After trying out a number of dashboards, I decided to use a custom fork of Flame, flame is a clean minimalistic dashboard that allows you to list your services via either UI configuration, or using docker labels.
However over time I got a bit bored of the supplied features and instead decided to fork the project to add some more features, including:
After flame, I found Homepage which had better integration for a bunch of services I already used, could populate its data via docker labels, and supported other types of widgets.
Homepage is simple to use, and has a great amount of features, as well as a good development community meaning you will hopefully be able to have any features missing integrated quickly.
One of the best things I find I get out of the many dashboards I have tried, are the ability to quickly, at a glance, see all the different stats and states of the services I run. Homepage is great for this as it has many different widgets for lots of services, and adding new ones is fairly simple though it does require a rebuild, and so for most use cases a new docker image update.
Saying that, homepage is great and seems to just work. Whilst other options with more features exist, I find homepage is my choice for a go to out of the box dashboard that doesnt really need much/any additional setup
My latest dashboard is a custom one created within Grafana, this isn’t specifically designed as a self-hosted dashboard but rather a way to display data and metrics, usually on a timeline basis. But given the right data, it allows displaying much more information than any of the out of the box dashboards I have found thus far.

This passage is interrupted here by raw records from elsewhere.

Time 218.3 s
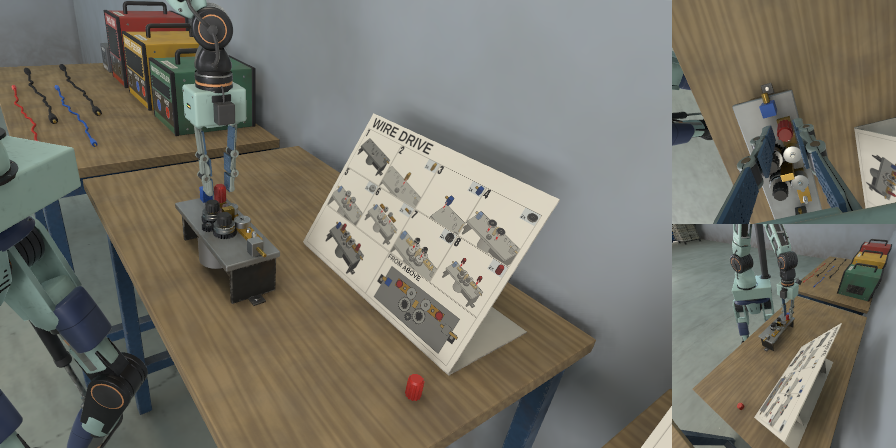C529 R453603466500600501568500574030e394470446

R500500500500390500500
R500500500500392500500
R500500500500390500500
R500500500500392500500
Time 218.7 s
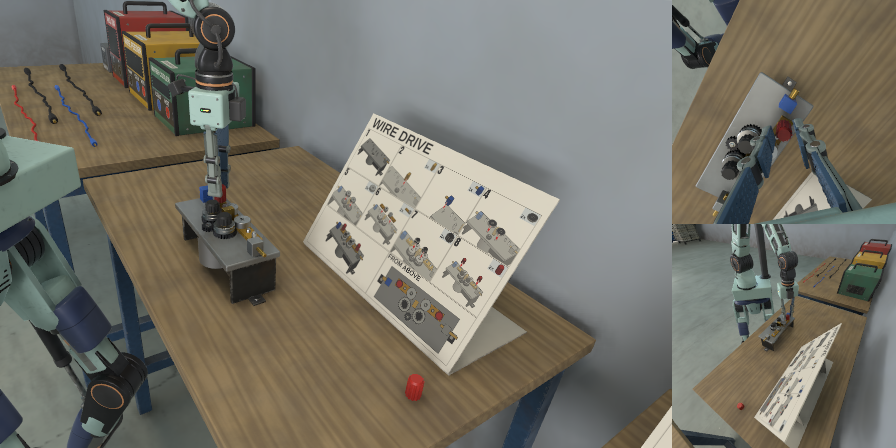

Grafana, by its self, doesn’t fetch or store any data, it only displays it. So in order to store and fetch data, I also make use of the TIG stack, Telegraf, InfluxDB, and Grafana, as well as also using Prometheus as a secondary fetcher/DB. This is mainly because Prometheus and Telegraf fetch different data sets, though in the future, and whilst I’m only running on the 1 hardware machine, I may look at using just Prometheus.
As well as these, I also run a few micro services to fetch data from other running services and pipe this into Prometheus, this allows me to store their stats and then view them in Grafana, giving me a dashboard with all the data I want!
My current Grafana setup is relatively simple, but you can find some really cool dashboards built within grafana on the self-hosted or homelab subreddits!